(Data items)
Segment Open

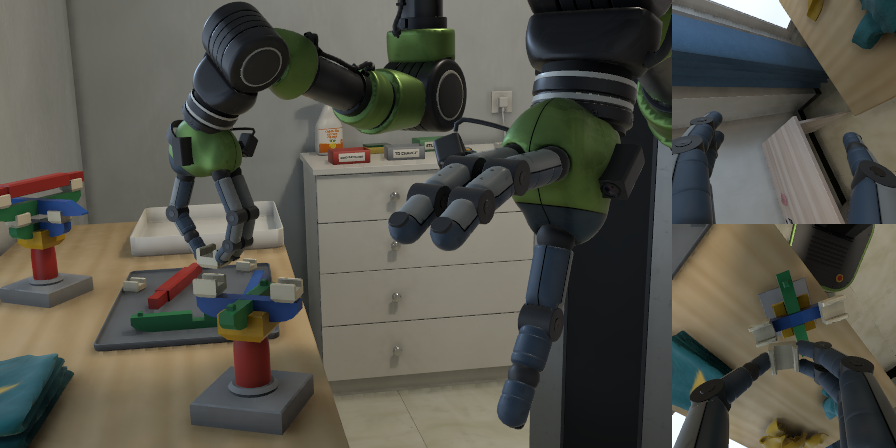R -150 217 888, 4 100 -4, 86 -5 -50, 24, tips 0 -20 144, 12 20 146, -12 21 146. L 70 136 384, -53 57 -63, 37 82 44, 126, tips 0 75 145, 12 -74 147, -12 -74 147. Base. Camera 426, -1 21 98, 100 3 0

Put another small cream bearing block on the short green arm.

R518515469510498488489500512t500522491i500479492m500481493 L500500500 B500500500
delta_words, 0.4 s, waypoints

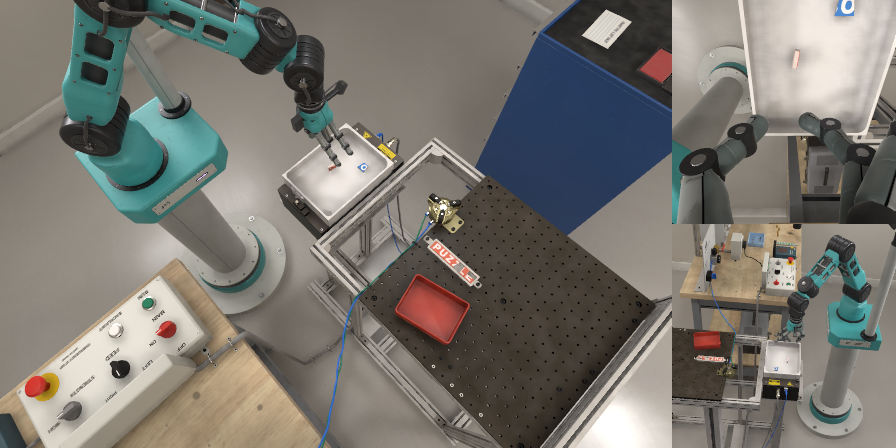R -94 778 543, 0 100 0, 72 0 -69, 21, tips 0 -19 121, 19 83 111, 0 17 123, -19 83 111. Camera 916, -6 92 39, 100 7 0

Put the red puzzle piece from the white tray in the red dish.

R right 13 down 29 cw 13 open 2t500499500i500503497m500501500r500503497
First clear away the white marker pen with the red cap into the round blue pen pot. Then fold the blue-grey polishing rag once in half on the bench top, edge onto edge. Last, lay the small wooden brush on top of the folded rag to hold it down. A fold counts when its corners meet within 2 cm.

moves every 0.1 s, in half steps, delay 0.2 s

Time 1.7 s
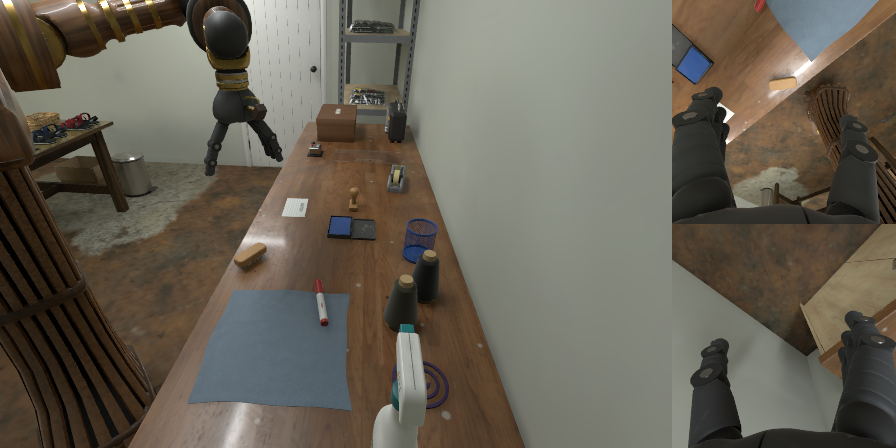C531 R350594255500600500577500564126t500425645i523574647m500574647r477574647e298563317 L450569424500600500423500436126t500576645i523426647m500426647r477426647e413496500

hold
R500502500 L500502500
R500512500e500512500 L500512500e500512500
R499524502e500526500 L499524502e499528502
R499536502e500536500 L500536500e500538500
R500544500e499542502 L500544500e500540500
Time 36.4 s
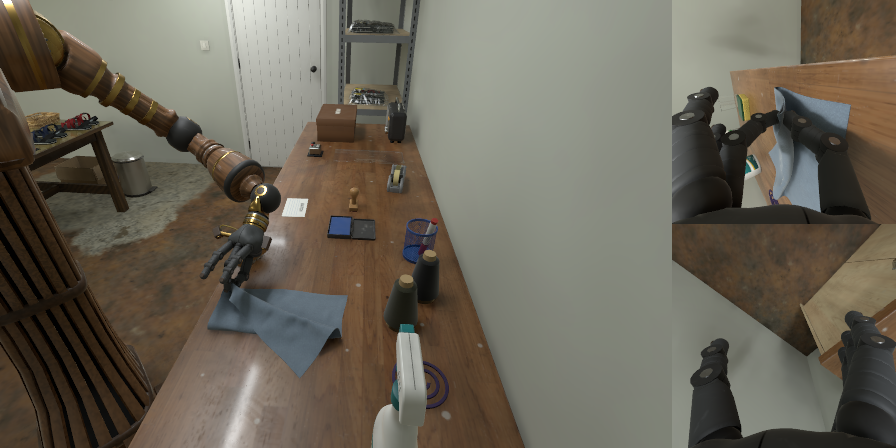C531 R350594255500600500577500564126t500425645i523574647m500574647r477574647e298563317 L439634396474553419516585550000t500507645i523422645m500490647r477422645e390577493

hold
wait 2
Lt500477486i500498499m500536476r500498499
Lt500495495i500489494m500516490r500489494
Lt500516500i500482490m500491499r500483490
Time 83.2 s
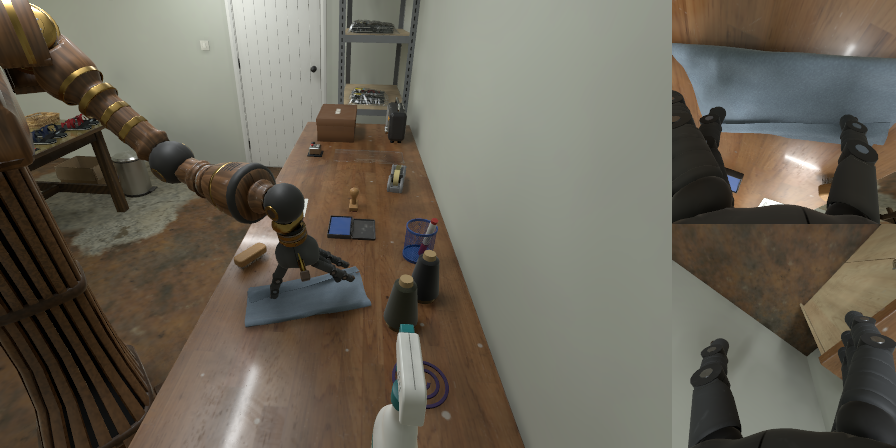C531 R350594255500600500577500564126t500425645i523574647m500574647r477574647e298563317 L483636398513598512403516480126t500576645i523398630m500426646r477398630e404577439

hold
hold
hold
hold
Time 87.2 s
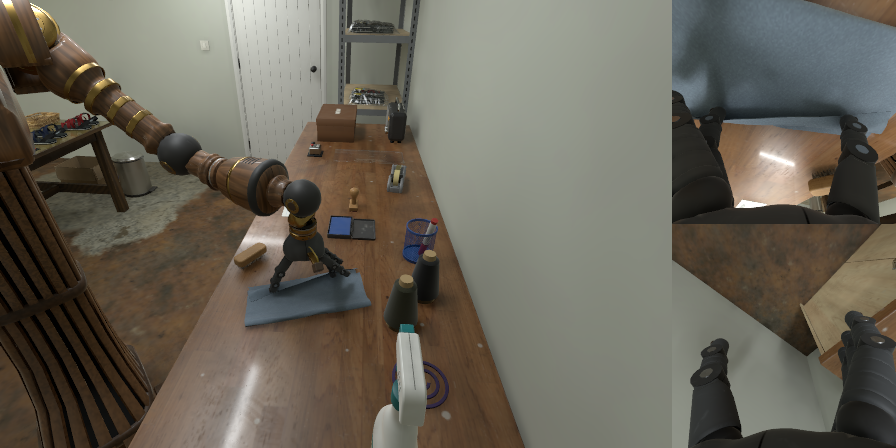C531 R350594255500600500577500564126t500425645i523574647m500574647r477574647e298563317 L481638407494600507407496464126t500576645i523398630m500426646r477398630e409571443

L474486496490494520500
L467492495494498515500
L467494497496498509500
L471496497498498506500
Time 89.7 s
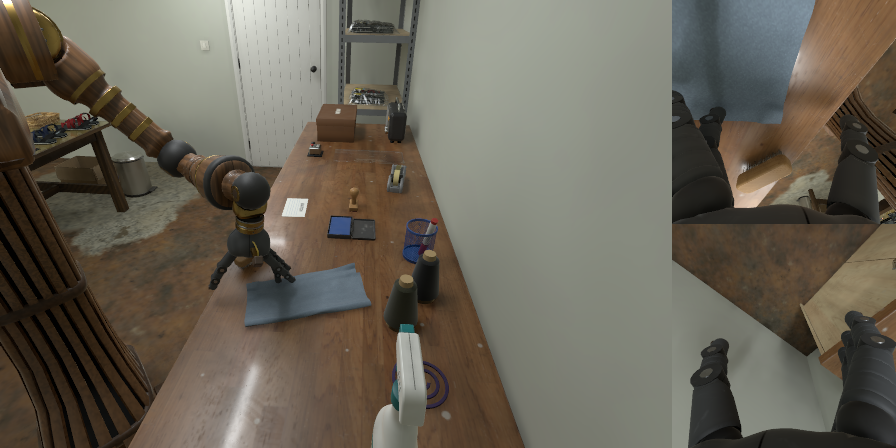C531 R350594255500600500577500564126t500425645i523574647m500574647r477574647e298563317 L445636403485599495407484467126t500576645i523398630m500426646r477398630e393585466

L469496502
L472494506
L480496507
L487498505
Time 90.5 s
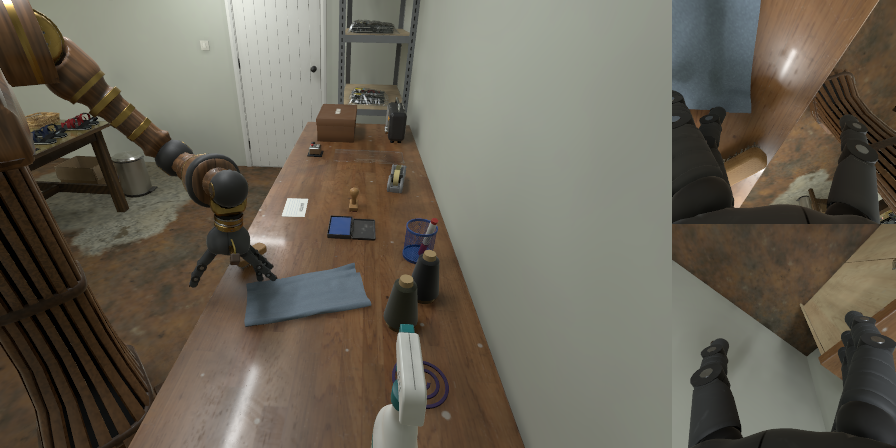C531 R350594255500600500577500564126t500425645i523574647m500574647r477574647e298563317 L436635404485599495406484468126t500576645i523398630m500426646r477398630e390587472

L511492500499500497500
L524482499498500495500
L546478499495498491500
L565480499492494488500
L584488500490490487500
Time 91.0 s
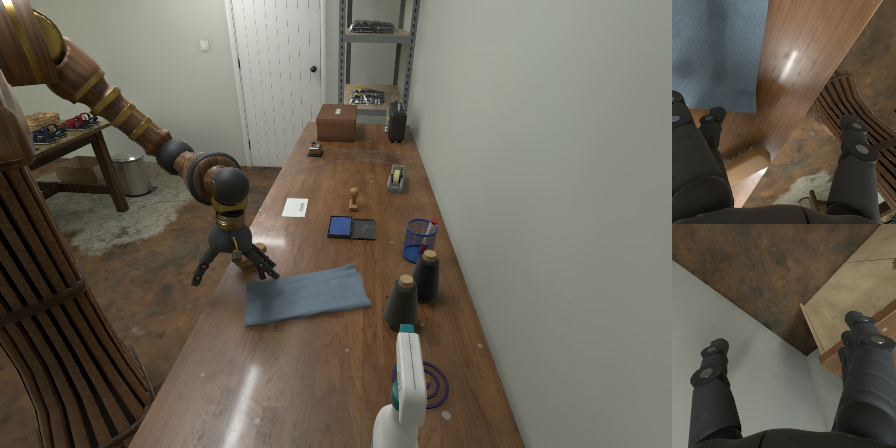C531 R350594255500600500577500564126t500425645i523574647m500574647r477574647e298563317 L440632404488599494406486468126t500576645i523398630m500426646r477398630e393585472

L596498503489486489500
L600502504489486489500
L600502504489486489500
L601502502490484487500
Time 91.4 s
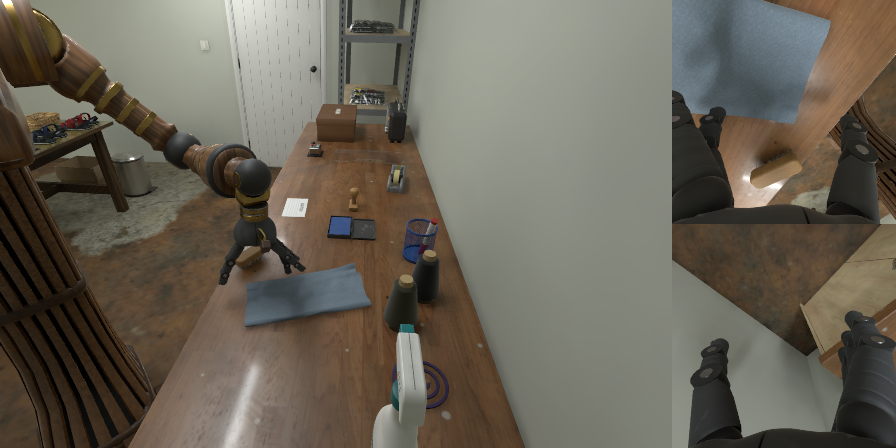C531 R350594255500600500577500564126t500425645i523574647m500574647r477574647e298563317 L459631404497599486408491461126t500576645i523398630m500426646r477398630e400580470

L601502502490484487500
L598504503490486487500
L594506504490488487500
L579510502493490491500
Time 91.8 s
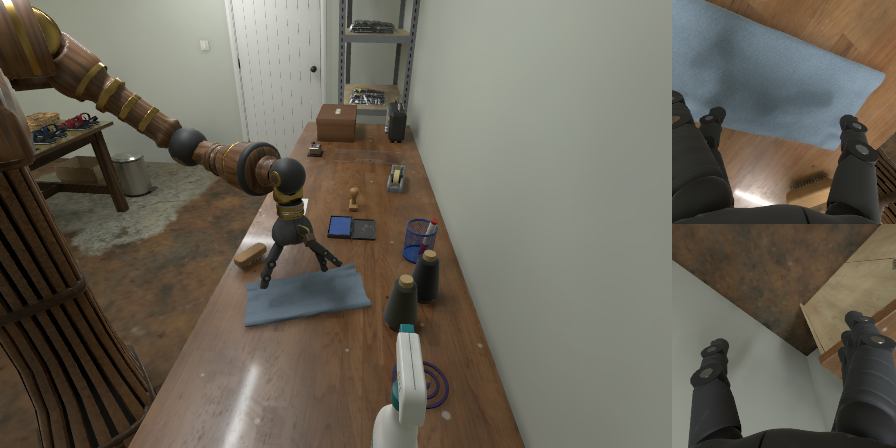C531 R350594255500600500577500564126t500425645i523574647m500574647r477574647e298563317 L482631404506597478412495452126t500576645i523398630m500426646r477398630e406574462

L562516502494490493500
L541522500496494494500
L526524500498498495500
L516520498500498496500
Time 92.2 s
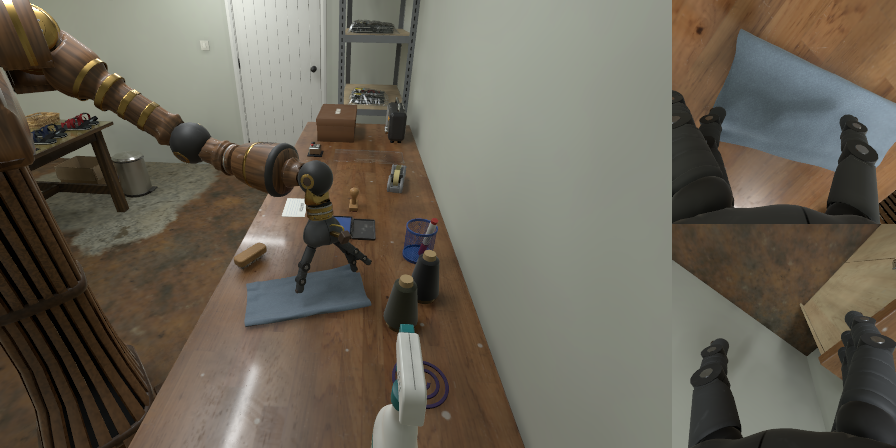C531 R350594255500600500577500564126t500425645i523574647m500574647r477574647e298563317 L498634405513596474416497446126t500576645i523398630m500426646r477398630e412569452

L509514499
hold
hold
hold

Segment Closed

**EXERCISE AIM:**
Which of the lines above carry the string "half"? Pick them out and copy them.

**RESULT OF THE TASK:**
First clear away the white marker pen with the red cap into the round blue pen pot. Then fold the blue-grey polishing rag once in half on the bench top, edge onto edge. Last, lay the small wooden brush on top of the folded rag to hold it down. A fold counts when its corners meet within 2 cm.
moves every 0.1 s, in half steps, delay 0.2 s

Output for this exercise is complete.